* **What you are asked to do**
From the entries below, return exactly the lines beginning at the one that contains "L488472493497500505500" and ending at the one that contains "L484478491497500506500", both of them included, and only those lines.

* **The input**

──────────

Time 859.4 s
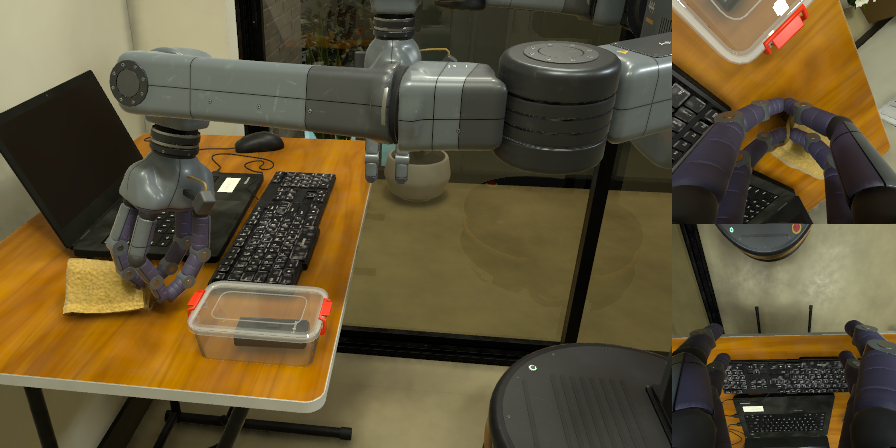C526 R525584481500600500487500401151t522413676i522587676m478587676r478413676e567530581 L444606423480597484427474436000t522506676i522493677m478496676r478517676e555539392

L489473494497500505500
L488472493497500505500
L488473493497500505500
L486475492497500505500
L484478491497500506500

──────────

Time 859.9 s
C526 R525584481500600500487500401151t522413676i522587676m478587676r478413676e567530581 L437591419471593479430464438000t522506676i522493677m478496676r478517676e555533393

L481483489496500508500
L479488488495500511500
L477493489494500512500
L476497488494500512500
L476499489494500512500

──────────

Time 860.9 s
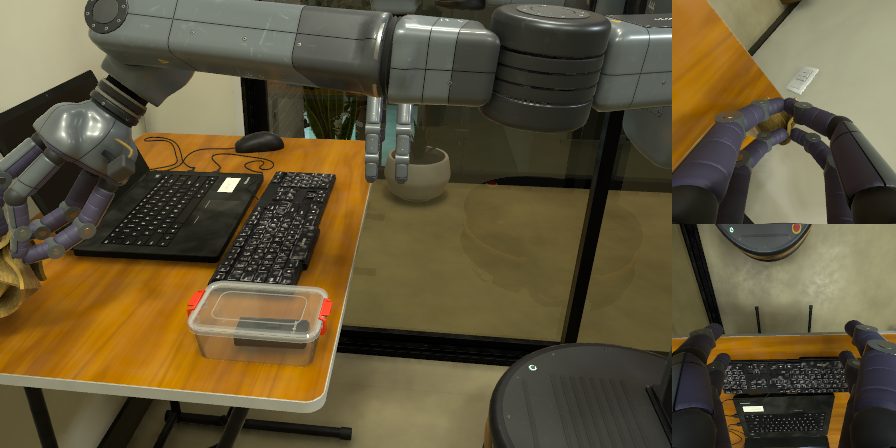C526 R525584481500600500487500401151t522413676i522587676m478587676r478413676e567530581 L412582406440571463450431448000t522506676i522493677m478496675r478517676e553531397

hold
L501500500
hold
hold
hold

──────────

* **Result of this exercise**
L488472493497500505500
L488473493497500505500
L486475492497500505500
L484478491497500506500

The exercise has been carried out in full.